Sassy war froh das Ladira und die anderen ihr einfach vertraut hatten, noch mehr beruhigte sie das sie Shanora davon abbringen hatte können zum schwarzen Thron zu gehen.
"Ich habe mein Auge verloren!", erklärte sie Mari dann und zog ihren Verband zurecht, "Freiwillig!"
Mari schien nicht weiter nachfragen zu wollen und schritt still neben ihr her: "Was denkst, du wird jetzt passieren? Was hast du vor?"
Sassy sah traurig zu ihr: "Ich muss wissen, ob es wahr ist, Mari! Wenn ich recht habe, werde ich sterben, aber das ist nicht schlimm. Hauptsache es sind alle in Sicherheit und vor allem Henry wird gut versorgt!"
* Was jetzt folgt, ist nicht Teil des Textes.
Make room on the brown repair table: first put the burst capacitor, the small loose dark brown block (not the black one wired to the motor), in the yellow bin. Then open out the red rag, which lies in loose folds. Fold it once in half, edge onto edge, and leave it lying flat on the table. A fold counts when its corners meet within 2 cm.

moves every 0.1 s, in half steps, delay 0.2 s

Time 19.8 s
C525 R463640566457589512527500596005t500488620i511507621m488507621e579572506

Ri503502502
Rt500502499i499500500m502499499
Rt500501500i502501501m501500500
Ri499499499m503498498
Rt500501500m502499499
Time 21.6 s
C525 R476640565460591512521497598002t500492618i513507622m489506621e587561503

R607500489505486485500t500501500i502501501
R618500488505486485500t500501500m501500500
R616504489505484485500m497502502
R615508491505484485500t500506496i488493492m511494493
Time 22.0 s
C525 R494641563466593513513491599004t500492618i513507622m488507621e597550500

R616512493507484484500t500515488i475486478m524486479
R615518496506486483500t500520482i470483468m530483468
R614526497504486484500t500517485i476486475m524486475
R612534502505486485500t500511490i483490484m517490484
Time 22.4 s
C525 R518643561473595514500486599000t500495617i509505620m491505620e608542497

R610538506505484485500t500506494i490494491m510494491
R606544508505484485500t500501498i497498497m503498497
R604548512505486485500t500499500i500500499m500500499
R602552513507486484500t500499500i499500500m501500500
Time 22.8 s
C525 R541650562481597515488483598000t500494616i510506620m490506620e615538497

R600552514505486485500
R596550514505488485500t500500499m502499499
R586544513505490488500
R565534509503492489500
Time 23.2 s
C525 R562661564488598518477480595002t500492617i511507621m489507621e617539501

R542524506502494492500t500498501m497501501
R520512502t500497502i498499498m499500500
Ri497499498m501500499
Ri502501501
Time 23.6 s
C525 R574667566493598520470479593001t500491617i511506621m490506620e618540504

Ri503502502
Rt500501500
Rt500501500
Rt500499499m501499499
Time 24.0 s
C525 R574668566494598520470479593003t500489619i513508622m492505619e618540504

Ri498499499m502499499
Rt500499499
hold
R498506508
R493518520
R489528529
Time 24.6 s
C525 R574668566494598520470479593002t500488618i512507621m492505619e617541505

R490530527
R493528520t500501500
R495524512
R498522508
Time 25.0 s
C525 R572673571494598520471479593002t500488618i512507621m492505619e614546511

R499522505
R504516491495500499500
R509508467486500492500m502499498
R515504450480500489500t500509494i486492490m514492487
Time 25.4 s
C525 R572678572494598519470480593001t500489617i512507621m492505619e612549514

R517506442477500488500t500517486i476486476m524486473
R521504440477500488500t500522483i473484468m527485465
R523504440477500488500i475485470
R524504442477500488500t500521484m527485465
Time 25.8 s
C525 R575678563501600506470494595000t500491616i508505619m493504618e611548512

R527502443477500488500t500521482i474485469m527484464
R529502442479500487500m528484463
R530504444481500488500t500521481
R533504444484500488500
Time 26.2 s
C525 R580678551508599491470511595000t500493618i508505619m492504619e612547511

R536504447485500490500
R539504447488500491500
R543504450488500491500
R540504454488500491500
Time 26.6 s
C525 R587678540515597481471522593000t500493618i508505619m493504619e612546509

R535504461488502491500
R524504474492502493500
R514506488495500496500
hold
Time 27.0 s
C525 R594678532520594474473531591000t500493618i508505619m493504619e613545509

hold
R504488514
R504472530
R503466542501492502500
Mari ging eine weile stumm neben Sassy hier: "Es tut mir leid, Sassy! Ich wünschte, ich könnte dir diese Last abnehmen, aber niemand anders als du kann das tun!"
Sassy sah dankbar zu ihr hinüber: "Das ist lieb von dir, aber es ist, wie du sagst meine Aufgabe. Mögen die alten Götter mit uns allen sein!"
Mari nickte: "Vor allem mit Shanora! Sie muss es schließlich auch mit einer Übermacht aufnehmen!"
Sassy blieb stehen, vor ihr lag Ladiras Haus, welches ihnen allen nach der letzten Schlacht als Zuflucht gedient hatte.
"Ich muss dich jetzt verlassen!", Mari schien das gar nicht zu gefallen, "Ich bete, das wir uns irren!"
Dann verschwand sie und Sassy öffnete das Gartentor, um dem Mann entgegenzutreten, den sie verdächtigte sie alle verraten zu haben.